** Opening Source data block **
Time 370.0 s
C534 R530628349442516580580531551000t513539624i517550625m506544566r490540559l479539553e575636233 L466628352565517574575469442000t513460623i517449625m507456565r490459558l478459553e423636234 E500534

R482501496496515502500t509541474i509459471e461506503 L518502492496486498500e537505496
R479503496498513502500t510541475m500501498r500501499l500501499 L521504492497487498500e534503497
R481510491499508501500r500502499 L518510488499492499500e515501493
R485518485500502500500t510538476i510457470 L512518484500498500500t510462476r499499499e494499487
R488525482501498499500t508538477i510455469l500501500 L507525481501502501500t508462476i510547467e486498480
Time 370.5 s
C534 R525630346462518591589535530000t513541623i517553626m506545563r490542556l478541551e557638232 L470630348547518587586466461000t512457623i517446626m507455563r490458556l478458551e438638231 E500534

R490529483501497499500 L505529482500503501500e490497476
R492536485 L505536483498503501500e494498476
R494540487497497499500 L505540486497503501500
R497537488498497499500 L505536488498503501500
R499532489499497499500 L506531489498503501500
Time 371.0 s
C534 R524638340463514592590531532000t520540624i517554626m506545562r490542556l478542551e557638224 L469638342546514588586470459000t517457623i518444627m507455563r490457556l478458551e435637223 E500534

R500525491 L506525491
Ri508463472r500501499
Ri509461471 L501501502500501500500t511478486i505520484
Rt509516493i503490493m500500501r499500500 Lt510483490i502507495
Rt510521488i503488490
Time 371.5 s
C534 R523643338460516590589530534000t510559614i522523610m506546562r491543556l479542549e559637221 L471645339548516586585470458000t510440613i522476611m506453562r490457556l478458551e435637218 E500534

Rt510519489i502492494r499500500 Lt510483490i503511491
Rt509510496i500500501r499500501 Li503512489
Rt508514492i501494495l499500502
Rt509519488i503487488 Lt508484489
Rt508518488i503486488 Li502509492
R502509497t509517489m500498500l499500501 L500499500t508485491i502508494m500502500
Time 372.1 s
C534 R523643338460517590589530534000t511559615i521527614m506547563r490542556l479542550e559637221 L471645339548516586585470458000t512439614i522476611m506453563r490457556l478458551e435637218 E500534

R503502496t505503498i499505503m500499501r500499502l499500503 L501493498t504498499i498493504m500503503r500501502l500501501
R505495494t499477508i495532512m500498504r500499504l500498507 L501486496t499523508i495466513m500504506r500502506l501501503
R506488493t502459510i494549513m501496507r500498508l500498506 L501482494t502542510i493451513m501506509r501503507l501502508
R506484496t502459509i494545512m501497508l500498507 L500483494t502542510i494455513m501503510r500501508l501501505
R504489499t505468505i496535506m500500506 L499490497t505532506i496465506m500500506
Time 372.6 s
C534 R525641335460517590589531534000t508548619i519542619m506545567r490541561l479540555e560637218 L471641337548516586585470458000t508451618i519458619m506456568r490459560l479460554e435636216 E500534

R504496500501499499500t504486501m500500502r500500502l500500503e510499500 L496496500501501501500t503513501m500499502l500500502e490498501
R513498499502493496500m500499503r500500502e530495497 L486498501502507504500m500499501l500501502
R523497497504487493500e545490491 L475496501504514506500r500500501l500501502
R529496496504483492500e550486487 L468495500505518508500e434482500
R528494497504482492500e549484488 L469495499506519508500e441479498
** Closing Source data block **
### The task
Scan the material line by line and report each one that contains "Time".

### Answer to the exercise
Time 370.0 s
Time 370.5 s
Time 371.0 s
Time 371.5 s
Time 372.1 s
Time 372.6 s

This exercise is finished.